Помню, собралась ехать вся группа, но что-то расстроилось, и поехала лишь «пятёрка». У нас было с собой две палатки. В одной из них и состоялась наша первая брачная ночь. Как сухо я и скупо пишу, а ведь это была моя первая близость с женщиной, девушкой, девочкой. Это была будущая мать моей будущей дочери.
Девятого мая, значит. А до этого…
…была зима.
Кстати, забыл: учиться поступили мы после восьмилетки. И в том памятном мае было нам с ней всего лишь по пятнадцать годков от роду. Это уже после девятого числа нам стукнуло по 16 (майские мы с нею, по звёздному календарю – близнецы). Так что, достопочтенные папаши и мамаши, будьте бдительны со своими пятнадцатилетними малышами.
Итак, до весны, стало быть, была зима.
Впрочем, нет, не буду я описывать ту звёздную и пушистую зиму перед тем маем, не пойдёт губерния писать о том, как в стужу целовались мы в нелюдимом, утопшем в сугробах парке, как коченели ноги в полуботиночках и как иней искрился на её белоснежной чёлке (не поймёшь – то ли снег на лбу, то ли локоны её белокурые из-под шапки выбились), и как тепло было у неё дома – сидеть у урчащей печи с урчащим котом на коленях и будто бы делать уроки, и как сладко было после ночного перехода через околевший город засыпать в отчем доме с мыслью о новой встрече…

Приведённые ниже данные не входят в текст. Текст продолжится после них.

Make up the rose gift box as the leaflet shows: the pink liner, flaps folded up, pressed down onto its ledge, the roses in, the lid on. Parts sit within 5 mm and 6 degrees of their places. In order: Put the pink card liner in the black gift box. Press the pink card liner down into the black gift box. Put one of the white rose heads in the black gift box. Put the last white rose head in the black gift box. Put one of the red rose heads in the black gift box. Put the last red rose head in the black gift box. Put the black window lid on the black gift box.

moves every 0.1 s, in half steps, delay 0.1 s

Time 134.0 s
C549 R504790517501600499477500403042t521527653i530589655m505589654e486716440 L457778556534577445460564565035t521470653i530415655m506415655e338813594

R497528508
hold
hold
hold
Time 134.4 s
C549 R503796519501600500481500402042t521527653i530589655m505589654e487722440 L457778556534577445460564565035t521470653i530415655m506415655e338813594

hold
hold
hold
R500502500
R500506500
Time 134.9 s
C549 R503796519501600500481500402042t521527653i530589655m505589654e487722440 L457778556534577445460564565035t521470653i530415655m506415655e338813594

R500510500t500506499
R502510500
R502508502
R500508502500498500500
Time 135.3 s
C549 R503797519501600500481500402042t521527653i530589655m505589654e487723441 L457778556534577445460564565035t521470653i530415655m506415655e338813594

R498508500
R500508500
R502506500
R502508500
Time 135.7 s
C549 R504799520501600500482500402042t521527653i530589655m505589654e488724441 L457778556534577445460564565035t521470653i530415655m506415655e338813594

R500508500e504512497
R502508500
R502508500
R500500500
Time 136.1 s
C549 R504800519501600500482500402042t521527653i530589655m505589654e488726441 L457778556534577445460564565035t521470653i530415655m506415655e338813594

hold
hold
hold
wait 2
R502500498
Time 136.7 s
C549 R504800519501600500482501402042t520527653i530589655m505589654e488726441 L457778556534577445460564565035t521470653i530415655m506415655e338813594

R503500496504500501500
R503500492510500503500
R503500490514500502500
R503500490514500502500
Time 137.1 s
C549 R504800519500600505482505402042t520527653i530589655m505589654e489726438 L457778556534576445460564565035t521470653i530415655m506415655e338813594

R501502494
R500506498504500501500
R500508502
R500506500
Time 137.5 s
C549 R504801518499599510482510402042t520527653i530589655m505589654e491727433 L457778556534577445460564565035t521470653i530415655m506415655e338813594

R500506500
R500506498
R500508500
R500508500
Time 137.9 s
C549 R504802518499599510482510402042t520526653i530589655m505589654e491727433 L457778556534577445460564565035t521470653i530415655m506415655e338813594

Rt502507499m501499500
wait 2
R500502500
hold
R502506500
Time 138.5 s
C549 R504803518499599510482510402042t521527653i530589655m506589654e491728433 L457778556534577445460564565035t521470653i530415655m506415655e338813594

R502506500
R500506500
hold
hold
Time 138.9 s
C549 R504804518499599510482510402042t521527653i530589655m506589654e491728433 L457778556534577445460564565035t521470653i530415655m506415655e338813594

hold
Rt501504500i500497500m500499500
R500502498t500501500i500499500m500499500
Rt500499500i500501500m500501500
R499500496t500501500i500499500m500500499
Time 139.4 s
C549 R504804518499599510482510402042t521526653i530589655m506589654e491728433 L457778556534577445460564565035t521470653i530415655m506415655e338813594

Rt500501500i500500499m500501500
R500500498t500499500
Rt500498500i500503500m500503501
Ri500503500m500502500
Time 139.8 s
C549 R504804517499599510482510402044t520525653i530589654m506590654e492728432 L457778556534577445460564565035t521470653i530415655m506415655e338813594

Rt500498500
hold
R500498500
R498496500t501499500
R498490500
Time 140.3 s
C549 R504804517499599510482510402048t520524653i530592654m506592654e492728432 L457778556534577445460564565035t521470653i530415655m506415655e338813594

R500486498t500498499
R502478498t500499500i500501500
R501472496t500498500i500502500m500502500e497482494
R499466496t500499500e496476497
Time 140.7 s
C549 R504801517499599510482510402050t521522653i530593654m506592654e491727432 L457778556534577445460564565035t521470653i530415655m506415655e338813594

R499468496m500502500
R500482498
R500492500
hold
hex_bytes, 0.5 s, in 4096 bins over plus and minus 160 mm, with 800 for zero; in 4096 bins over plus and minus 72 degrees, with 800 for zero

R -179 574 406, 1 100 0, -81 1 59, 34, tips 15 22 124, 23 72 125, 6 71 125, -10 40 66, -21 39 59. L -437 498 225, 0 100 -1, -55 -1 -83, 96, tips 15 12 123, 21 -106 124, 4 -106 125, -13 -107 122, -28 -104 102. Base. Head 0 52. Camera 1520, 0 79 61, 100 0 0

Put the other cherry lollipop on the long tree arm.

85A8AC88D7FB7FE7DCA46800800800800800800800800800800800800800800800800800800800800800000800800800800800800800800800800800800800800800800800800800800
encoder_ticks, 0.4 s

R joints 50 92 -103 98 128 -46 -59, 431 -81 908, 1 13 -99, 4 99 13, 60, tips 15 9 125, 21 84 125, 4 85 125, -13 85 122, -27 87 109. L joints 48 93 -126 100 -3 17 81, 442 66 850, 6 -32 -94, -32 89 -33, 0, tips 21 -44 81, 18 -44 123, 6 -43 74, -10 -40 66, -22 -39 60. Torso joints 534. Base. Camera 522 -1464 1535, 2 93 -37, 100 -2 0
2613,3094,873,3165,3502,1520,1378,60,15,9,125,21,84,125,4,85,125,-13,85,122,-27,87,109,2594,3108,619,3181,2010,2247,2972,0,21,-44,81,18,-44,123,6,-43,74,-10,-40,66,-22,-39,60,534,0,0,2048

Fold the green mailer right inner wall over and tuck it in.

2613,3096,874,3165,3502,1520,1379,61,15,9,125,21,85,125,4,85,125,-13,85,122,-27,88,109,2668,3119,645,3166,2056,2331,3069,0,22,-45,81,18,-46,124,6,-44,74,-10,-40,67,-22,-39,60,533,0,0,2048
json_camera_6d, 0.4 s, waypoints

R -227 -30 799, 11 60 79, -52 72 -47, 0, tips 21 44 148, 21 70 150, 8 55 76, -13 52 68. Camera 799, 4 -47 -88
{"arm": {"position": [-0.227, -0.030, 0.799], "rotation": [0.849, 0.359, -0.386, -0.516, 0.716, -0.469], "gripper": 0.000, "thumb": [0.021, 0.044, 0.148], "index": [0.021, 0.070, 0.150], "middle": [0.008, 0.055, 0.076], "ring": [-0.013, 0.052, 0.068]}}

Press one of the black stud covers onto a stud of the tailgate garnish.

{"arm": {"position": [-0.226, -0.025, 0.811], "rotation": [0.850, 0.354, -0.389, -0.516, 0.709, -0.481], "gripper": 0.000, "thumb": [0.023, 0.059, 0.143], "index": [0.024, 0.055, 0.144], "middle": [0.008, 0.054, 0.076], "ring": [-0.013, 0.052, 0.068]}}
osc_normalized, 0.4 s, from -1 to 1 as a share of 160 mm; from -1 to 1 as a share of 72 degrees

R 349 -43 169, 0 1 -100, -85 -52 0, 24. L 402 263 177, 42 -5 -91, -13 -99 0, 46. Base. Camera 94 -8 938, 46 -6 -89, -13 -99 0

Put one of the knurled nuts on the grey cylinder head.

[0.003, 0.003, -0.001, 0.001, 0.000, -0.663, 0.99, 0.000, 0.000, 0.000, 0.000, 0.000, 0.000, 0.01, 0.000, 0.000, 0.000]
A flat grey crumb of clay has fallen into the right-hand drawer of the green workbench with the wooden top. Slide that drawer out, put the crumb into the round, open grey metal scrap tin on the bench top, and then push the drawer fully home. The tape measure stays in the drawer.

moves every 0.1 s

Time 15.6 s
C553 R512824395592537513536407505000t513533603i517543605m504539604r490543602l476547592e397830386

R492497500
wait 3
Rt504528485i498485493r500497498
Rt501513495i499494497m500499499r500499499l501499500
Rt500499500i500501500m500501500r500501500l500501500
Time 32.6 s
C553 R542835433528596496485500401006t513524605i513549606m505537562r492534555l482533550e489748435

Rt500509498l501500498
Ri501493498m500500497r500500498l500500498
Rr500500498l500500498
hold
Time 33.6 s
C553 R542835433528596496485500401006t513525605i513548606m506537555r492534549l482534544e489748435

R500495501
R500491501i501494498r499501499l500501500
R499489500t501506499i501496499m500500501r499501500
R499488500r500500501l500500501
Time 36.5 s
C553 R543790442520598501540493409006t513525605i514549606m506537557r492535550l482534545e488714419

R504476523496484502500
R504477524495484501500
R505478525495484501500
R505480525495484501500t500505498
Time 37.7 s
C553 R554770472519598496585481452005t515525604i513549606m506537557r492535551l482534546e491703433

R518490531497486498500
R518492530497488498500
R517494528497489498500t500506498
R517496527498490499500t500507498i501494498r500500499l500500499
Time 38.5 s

Всё это можно было бы описать, расписать, и я это собирался добросовестно сделать, но чувствую: надо скорее идти дальше, дальше, минуя умопомрачительную зиму, минуя откровенный май – май, ошарашивший меня невиданными мироощущениями. Да, природа перед неминуемыми муками обдаёт человека девятым валом безумного счастья. Но дальше, дальше… «О любви-с до брака всё известно, – любит повторять один мой знакомый штабс-капитан, – а вот после-с куда она девается? Или её после-с вообще богом не предусмотрено?»
Одна моя глава – это один мой рабочий день за пишущей машинкой, с помощью которой я набираю скорость и держу её до самопроизвольной остановки. Одна глава – это одни мои рабочие сутки, в которых может быть и двадцать четыре часа, и час… Интересно, за сколько листо-часов, главо-суток я вновь проживу ту жизнь, которую я однажды уже прожил? Говорят, невозможно войти в одну и ту же реку дважды. А я вот пытаюсь. Мазохизм какой-то! Пытаюсь воскресить почившую в бозе жизнь. Как убийца к месту убийства, всё возвращаюсь к ней и возвращаюсь.
На втором курсе моя будущая законная (…) жена объявила мне, что собирается стать матерью. Нет, просто она не очень точно выразилась, употребив всем известный штамп, и не собиралась, и не хотела она стать матерью. Матерью в шестнадцать лет. Или ей тогда исполнилось бы шестнадцать?.. Какая разница – шестнадцать, только-только семнадцать?! Всё равно несовершеннолетство. Что скажут родители, что скажут в техникуме? «Допрыгались», – скажут мудрые педагоги-провидцы. Где и на какие шиши жить? Жить… если её мамаша не убьёт её, а меня – мой папаша. Нас обуял ужас. Я лишился сна. Я днём и ночью думал об одном и том же – что делать, что делать? Жизнь зашла в тупик так бездарно, бестолково… Ещё вчера были какие-то мечты, строились какие-то планы. Всё рушилось, я задыхался в петле, ловко намыленной на моей шее коварной старухой судьбой. Но и этого ей оказалось мало. Моя мама попала в больницу, предстояла сложная операция. Отец из-за каких-то конфликтов (это он умеет) с треском вылетел с работы. А тут ещё я подарочек готовил. Эгоист, высшей марки эгоист, я и в этой ситуации больше всего думал о себе. О родителях всё-таки тоже думал. О ней вот меньше всего. Нет, правильнее будет сказать: я думал о ней, переживал за неё больше всего, потому что от её благополучия, от её судьбы зависела вся моя жизнь, весь я со всеми своими телячьими потрохами. О родителях переживал, видать, по той же причине. Страшно глупое и позорное прошлое.